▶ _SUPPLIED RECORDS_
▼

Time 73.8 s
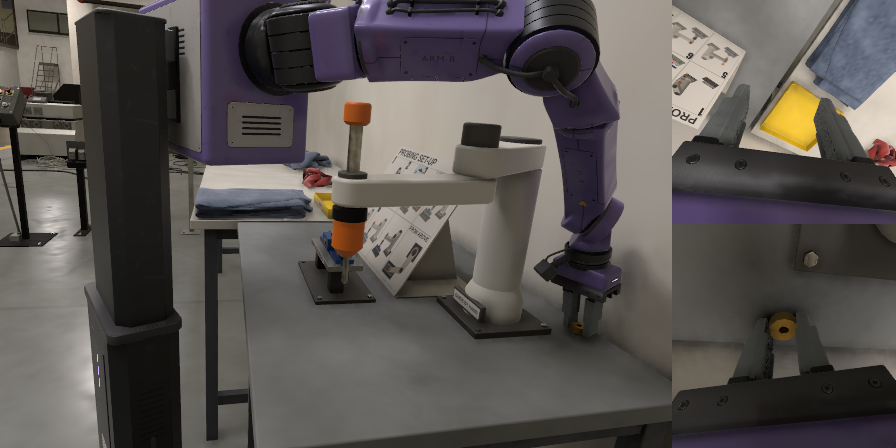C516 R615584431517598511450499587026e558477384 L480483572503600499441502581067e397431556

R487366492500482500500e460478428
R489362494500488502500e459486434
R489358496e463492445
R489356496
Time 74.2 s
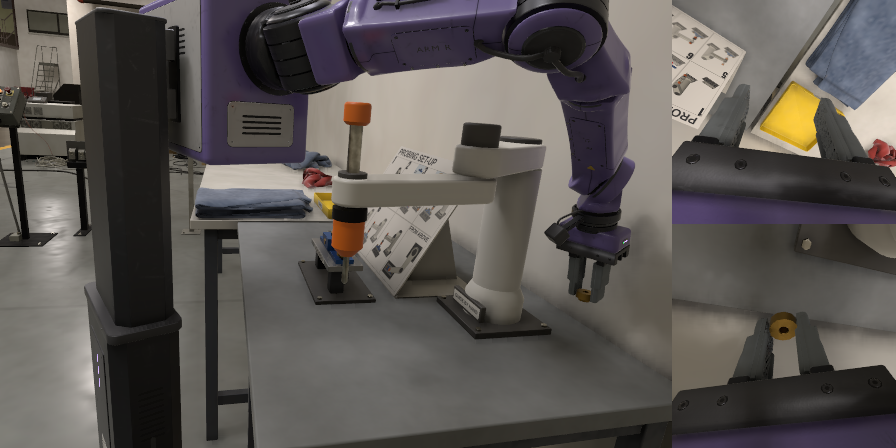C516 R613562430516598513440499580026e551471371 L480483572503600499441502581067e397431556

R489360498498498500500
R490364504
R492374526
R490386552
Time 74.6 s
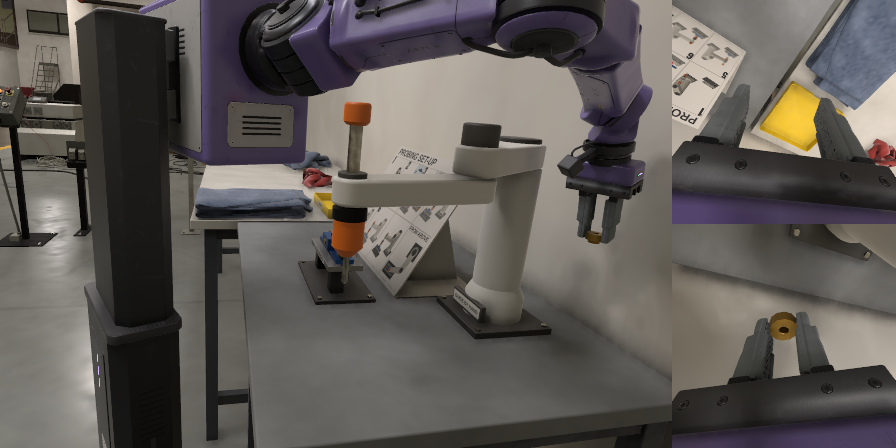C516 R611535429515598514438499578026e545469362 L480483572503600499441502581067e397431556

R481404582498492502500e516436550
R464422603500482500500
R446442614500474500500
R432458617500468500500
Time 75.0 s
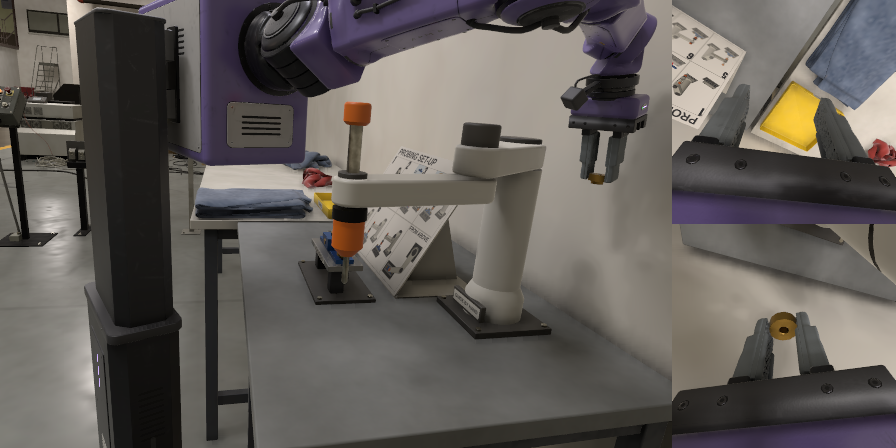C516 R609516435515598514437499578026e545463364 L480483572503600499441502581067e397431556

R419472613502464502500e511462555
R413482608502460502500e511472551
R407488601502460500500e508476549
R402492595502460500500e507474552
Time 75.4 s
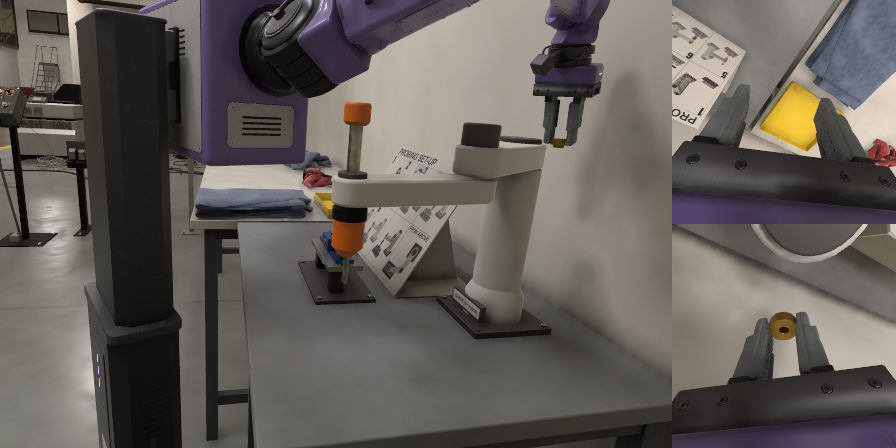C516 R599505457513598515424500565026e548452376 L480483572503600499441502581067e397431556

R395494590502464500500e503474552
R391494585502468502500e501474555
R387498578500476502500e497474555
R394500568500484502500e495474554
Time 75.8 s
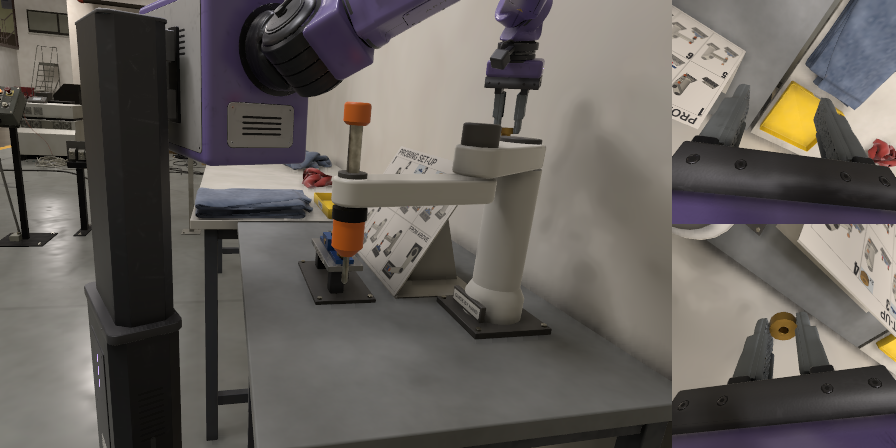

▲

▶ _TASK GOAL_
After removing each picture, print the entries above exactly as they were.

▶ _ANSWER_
Time 73.8 s
C516 R615584431517598511450499587026e558477384 L480483572503600499441502581067e397431556

R487366492500482500500e460478428
R489362494500488502500e459486434
R489358496e463492445
R489356496
Time 74.2 s
C516 R613562430516598513440499580026e551471371 L480483572503600499441502581067e397431556

R489360498498498500500
R490364504
R492374526
R490386552
Time 74.6 s
C516 R611535429515598514438499578026e545469362 L480483572503600499441502581067e397431556

R481404582498492502500e516436550
R464422603500482500500
R446442614500474500500
R432458617500468500500
Time 75.0 s
C516 R609516435515598514437499578026e545463364 L480483572503600499441502581067e397431556

R419472613502464502500e511462555
R413482608502460502500e511472551
R407488601502460500500e508476549
R402492595502460500500e507474552
Time 75.4 s
C516 R599505457513598515424500565026e548452376 L480483572503600499441502581067e397431556

R395494590502464500500e503474552
R391494585502468502500e501474555
R387498578500476502500e497474555
R394500568500484502500e495474554
Time 75.8 s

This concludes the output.